Douglass Alumna Creates Magical Space for All Kids  

Douglass Alumna Creates Magical Space for All Kids  

Monday - 4/03/17

After a close friend had a daughter with special needs, Jill Asher, DC'92 realized that there may be limitations placed on special needs children in unexpected places. When Ava, the daughter of Asher’s friend, grew too big for the little bucket swings at the playground, she naturally wanted to use the big swings. Unfortunately, she was unable to use the big swings because her arms were not strong enough to hold onto the chains.  This presented a problem for Ava's mom, Olenka Villarreal, as she was told that vestibular development was very important for her child's brain development.  

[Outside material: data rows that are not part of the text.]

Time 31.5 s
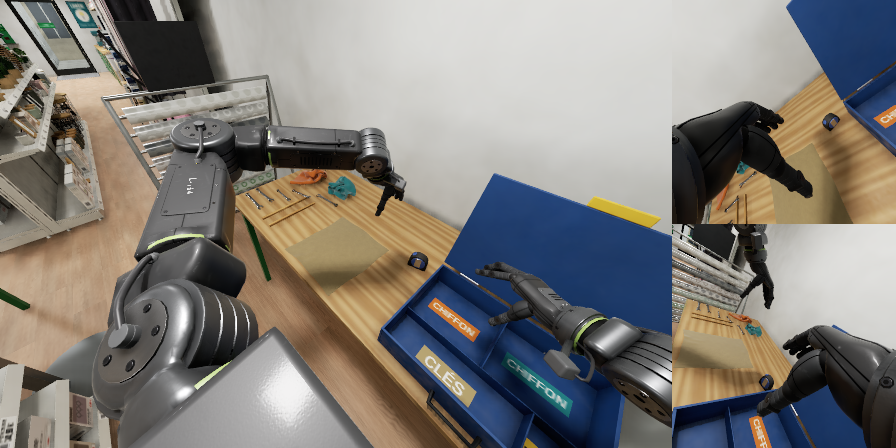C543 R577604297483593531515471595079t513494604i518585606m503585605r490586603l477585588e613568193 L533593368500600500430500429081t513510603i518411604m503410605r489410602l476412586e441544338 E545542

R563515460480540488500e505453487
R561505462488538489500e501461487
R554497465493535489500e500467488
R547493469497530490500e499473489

Although playgrounds meet the standards set by the Americans With Disabilities Act (ADA) of 1990, the ADA has not updated its playground requirements in more than 15 years. Realizing that some children, especially those with cognitive differences and autism, were being left out of public playgrounds, Jill, Olenka, and a group of volunteers came together to create a new type of playground that would meet the needs of everyone in the community. They created the Magical Bridge Foundation. 


The first Magical Bridge playground opened in April 2015. Located in Mitchell Park in Palo Alto, California, it is considered the nation’s most innovative and inclusive playground. These playgrounds are designed to be socially inclusive for children, young and old, of varying physical and cognitive abilities. They address more than just mobility issues, they also ensure they meet the needs of the growing autistic population, those with visual and hearing impairments, and even the aging community.    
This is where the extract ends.